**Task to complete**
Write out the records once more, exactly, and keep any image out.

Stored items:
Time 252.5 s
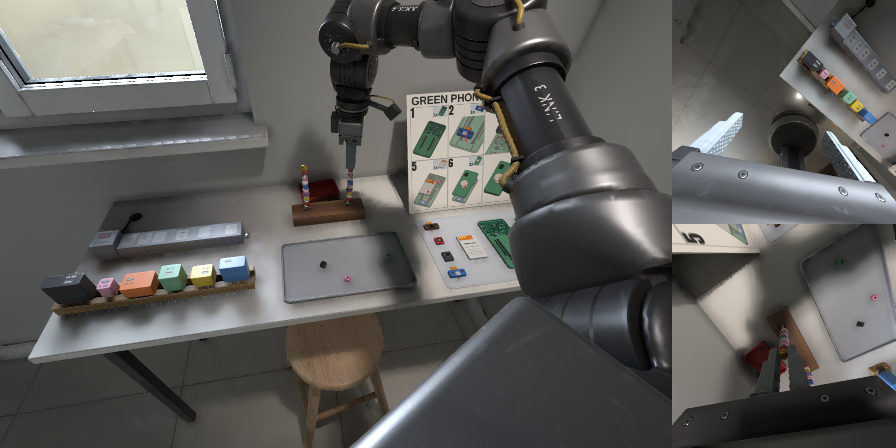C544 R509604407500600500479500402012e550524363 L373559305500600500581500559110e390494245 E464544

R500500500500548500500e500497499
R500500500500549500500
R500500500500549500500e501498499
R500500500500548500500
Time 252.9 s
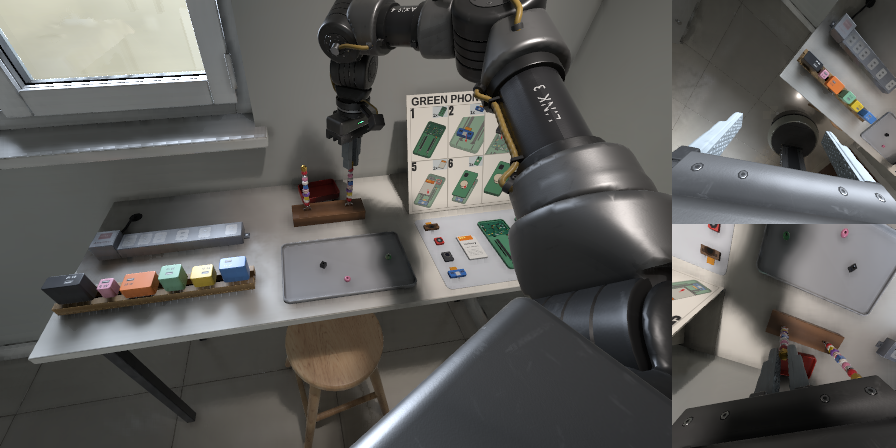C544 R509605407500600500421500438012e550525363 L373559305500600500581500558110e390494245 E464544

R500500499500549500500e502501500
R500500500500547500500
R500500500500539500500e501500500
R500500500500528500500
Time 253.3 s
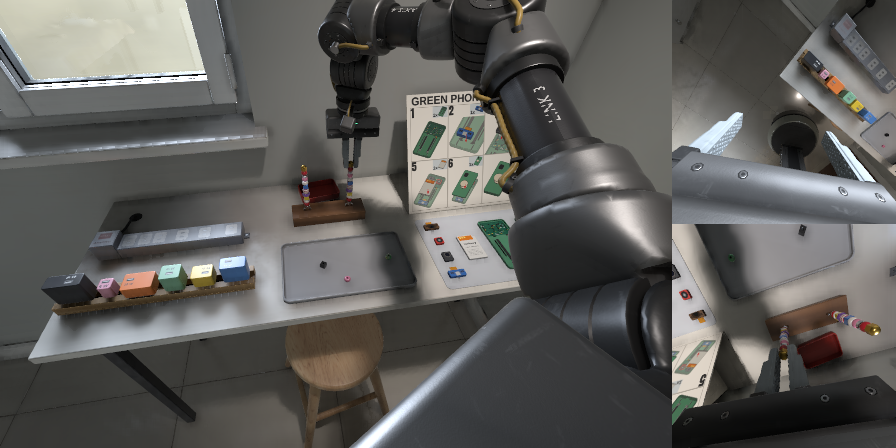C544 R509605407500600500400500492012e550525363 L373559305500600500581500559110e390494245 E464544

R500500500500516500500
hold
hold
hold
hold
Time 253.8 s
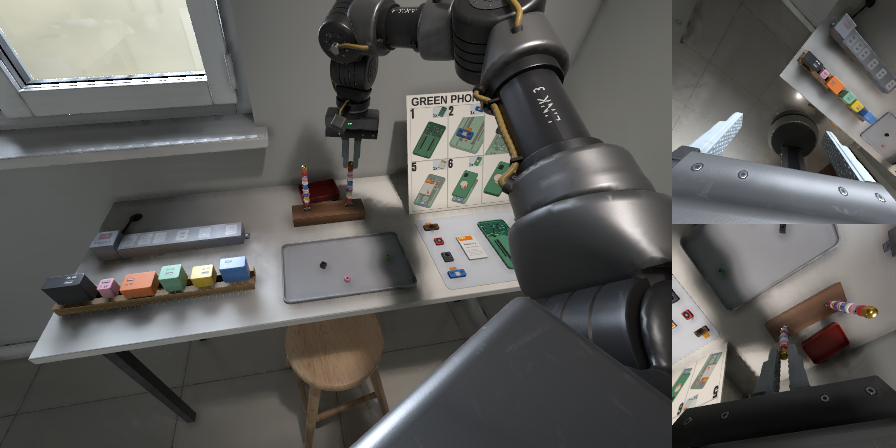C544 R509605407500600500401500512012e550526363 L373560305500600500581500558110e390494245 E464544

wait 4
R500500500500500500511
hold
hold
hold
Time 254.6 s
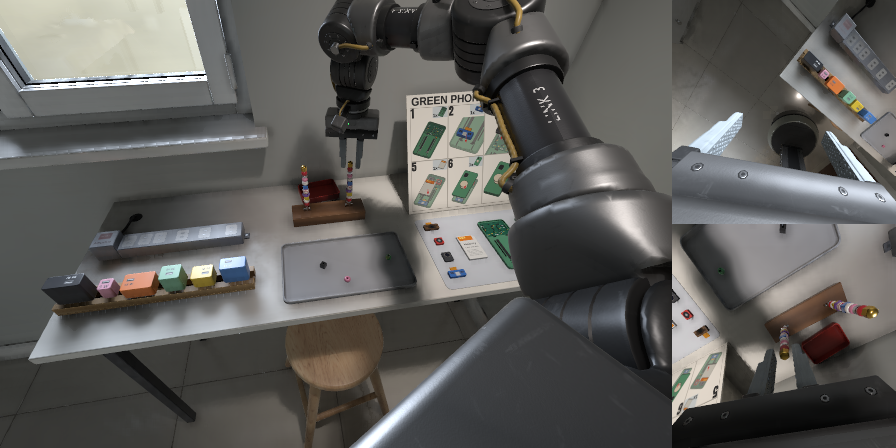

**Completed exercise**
Time 252.5 s
C544 R509604407500600500479500402012e550524363 L373559305500600500581500559110e390494245 E464544

R500500500500548500500e500497499
R500500500500549500500
R500500500500549500500e501498499
R500500500500548500500
Time 252.9 s
C544 R509605407500600500421500438012e550525363 L373559305500600500581500558110e390494245 E464544

R500500499500549500500e502501500
R500500500500547500500
R500500500500539500500e501500500
R500500500500528500500
Time 253.3 s
C544 R509605407500600500400500492012e550525363 L373559305500600500581500559110e390494245 E464544

R500500500500516500500
hold
hold
hold
hold
Time 253.8 s
C544 R509605407500600500401500512012e550526363 L373560305500600500581500558110e390494245 E464544

wait 4
R500500500500500500511
hold
hold
hold
Time 254.6 s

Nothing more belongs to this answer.